Putting logs and transactions on different disks

Volatile memory failures are inconvenient but not catastrophic if the information you need to recover to resume operation is stored on some nonvolatile medium, such as a hard disk. Clearly, you can’t store the results of your computations directly on hard disk as you perform them; if you did, your processing would be reduced to hard disk speeds rather than the million-times-faster RAM speeds. You can do a few things, however, to minimize the amount of time that results spend in RAM before being written to disk. These methods involve transactions and logging. (I discuss transactions and logging in detail in Book 4, Chapter 2.)

The log is a record of every operation that alters the database in memory. It resides primarily on disk, but part of it — the page buffer — is in RAM. Writes of log entries to disk are made before the results of the corresponding transactions are written to disk. If a system failure or crash occurs, you can reconstruct any transactions that were in progress when the crash occurred. If a transaction had committed or aborted but had not yet been flushed to disk, the log on disk holds the information that enables the system to commit or roll back the transaction, as appropriate. By keeping the log on a disk separate from the disk that holds the database, performance during normal operation is maximized because writes to the log are sequential and no time is lost doing disk head seeks.
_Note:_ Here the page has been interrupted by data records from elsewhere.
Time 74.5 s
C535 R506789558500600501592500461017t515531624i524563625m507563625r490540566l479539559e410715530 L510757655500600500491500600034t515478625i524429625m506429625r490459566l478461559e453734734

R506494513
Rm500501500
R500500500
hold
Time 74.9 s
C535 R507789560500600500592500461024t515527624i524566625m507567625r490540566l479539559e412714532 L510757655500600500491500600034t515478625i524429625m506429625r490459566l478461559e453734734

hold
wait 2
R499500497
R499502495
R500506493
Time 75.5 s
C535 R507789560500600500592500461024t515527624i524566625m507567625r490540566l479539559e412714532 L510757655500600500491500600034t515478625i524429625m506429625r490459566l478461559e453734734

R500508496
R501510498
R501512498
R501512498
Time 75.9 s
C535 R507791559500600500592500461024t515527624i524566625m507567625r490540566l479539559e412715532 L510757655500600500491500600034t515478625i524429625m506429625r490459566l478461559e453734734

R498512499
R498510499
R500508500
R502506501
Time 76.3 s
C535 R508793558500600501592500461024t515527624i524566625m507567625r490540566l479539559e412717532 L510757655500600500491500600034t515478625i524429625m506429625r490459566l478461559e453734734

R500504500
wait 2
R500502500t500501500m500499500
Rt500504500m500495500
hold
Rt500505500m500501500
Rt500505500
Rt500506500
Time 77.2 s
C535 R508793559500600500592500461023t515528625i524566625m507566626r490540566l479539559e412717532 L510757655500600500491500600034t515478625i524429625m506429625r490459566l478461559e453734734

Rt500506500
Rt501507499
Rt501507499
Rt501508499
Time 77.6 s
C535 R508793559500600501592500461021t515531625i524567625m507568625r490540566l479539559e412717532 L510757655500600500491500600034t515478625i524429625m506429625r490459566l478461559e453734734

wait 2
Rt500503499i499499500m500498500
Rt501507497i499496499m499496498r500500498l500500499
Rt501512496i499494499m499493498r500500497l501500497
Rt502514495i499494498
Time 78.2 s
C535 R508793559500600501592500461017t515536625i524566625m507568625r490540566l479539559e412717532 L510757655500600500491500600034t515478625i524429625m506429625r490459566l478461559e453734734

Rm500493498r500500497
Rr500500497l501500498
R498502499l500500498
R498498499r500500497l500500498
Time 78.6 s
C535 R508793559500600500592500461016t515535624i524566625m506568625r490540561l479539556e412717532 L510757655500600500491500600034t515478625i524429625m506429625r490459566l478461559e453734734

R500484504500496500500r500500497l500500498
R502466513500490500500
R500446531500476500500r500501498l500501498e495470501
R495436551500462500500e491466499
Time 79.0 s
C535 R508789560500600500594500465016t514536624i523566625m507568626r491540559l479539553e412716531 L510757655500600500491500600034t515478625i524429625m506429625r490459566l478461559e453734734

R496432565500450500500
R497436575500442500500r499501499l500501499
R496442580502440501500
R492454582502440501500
This being the case, frequent writes to the log don’t exact the same performance penalty that buffer flushes to the database do.

To understand why you should put a database’s log on its own hard disk drive, you should understand how a hard disk drive is constructed and how it operates.

Hard disk drive construction

A hard disk drive contains a sealed enclosure that’s protected from particulates in the air by a very effective air filter. Inside the enclosure, a spindle connected to a motor rotates at speeds on the order of 7,200 revolutions per minute (rpm). Attached to the spindle are several circular platters stacked one atop another within the enclosure. The platters are aluminum disks coated with a magnetic material. On each platter, a set of more than 1,000 concentric tracks are magnetically recorded. These tracks hold the data in the form of magnetic domains that are magnetized in one direction or the other. If a magnetic north pole is up, it represents a binary 1; if a south pole is up, it represents a 0.

An actuator moves an arm so that its tip, which holds a magnetic read/write head, can hover over any of the tracks. The read/write head, when reading, can sense whether it is flying over a north pole or a south pole and, thus, reads either 1 or 0. When writing, the head, which is an electromagnet, can flip the polarity of the domains it flies over, thus laying down a pattern of 1s and 0s. The top and bottom of every platter has an actuator arm and its associated read/write head. The set of corresponding tracks on all the platters — all the track 0s, for example, which are the outermost tracks — constitute a cylinder. All the heads in the stack are flying over the same cylinder at any given time.

Hard disk drive performance considerations

Because of the way that hard disk drives are constructed, and because mechanical movement is involved, there are limits to how fast a given byte or word can be read or written. The delay involved in a read or write has several components:

  • Disk drive controller delay: The time it takes the controller to determine whether it’s being asked to do a read or a write and to determine the location that is to be read or written.
  • Seek time: The time it takes for the read/write head to move from whatever track it’s currently on to the track that it needs to go to next.
  • Settling time: The time it takes for the jiggling to stop after the read/write head has arrived at the track it will operate on next.
  • Rotational latency: Even at 7,200 rpm, it takes a significant amount of time for a word of data to rotate all the way around the disk and come under the read/write head. If the desired word has just gone by when the head settles over a track, there will be a delay of up to 8 milliseconds before it comes around again.
  • Read/write time: The time it takes to do the read or write operation.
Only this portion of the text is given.